I think I can scare some junior dev by showing off this book
If there's a book with a proper title, it's this one. Hacker's Delight is a book made for nerds, by a nerd.
As time goes by, knowledge is consolidated into snippets of great importance, delegating some of the grunt work and backbone tricks and tips to a second plane. This means that the newer generations don't get a lot of exposure to what makes some of the systems we're using tick. This book will show you what it was like to be a programmer eons ago (in a computer science scoped calendar) and there's a chance you will gain a whole new level of respect by our ancestry, where they weren't given everything in a silver plate and their code didn't just work everywhere, disregarding performance, the architecture, and so on...
I loved it, and I still check it out every once in a while when I need to find how to do certain operations faster, you know, those that we take for granted :)
This book in its own is a little gem, for most of the chapters it situates itself as a mixture of Knuths TAOCP, discrete mathematics and computer architecture. But I found it quite difficult and didn't really enjoy wrestling through it. I did appreciate the appendix with the visualization of common functions.
Sounds like a lot of people think this a clever book. Perhaps too clever for me... I will play around with programming in C for a bit and come back to this again and make a more learned position, but at this point I am completely unqualified to rate this book.

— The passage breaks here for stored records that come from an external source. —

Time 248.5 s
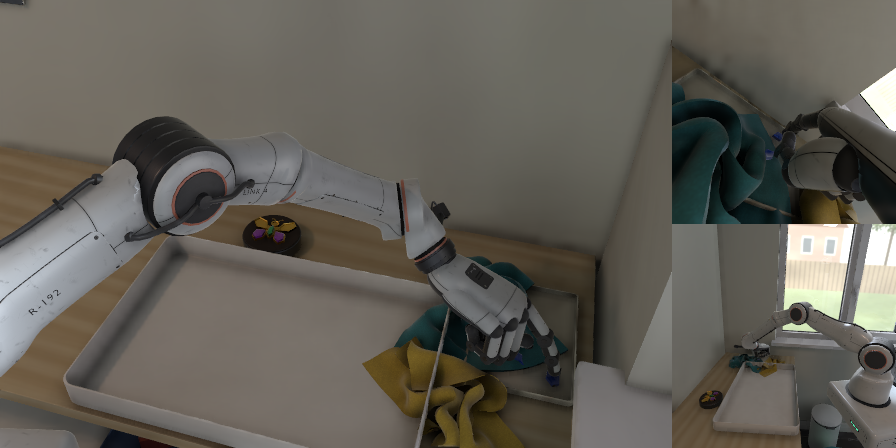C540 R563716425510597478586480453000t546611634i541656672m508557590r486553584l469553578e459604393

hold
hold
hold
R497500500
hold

This book is good fun if you're into low level programming. It's full of nice bit-twiddling and clear explanations of elementary concepts like hamming codes,
Hacker's Delight promises to tell the secrets of computer arithmetic, and it very much does that. From the basics of bitwise operations to Single-Error Correcting codes, this book contains an impressive repertoire of tricks for low-level software work.
If you're frustrated by branch mispredictions ruining your algorithm's performance, this book might have the branchless algorithm you're looking for.
The Integer Division chapters felt bloated and jammed with proofs, and the section on unusual bases for number systems was pretty much lifted straight from Donald E. Knuth's Art of Computer Programming, but Warren's friendly, conversational style made even these a pleasure. The first several chapters were quite enjoyable, and I particularly enjoyed the sections on the Sheep and Goats operation, Multiplication by Constants, Cyclic Redundancy Checks, Error Correcting Codes, and the Hilbert Curve.
The explanation of IEEE-754 floating points is the best I've gotten from any book, and Appendix C: A Gallery of Graphs of Discrete Functions should not be missed. Definitely a five-star read, but wear your math-hat -- Warren assumes you've already got one to wear.
Great stuff. Yes, I have read HAKMEM (or most of it) and yes bithacks was the the website that actually made me think about buying this book. I wont go as far as saying this book sucks or anything. I think its one of those classics if u are new to CS and havnt had a chance to mess with bits as much. Anyway, it was good, I like it fine!
A good book, excellent for basic bitshifting tricks. Don't try and read it cover to cover during your commute to work though, it is hard going at times...
Why anyone would want to write code like this is beyond me, unless of course you are trying to win the annual obfuscated C contest then it's probably a godsend.
If you're into programming this book is great. There are many algorithms in the book, some of them might just stay as theoretical and amazing hack tools, applicable in very specific situations. For the most part, I enjoyed learning new ways of processing data with complex constrains.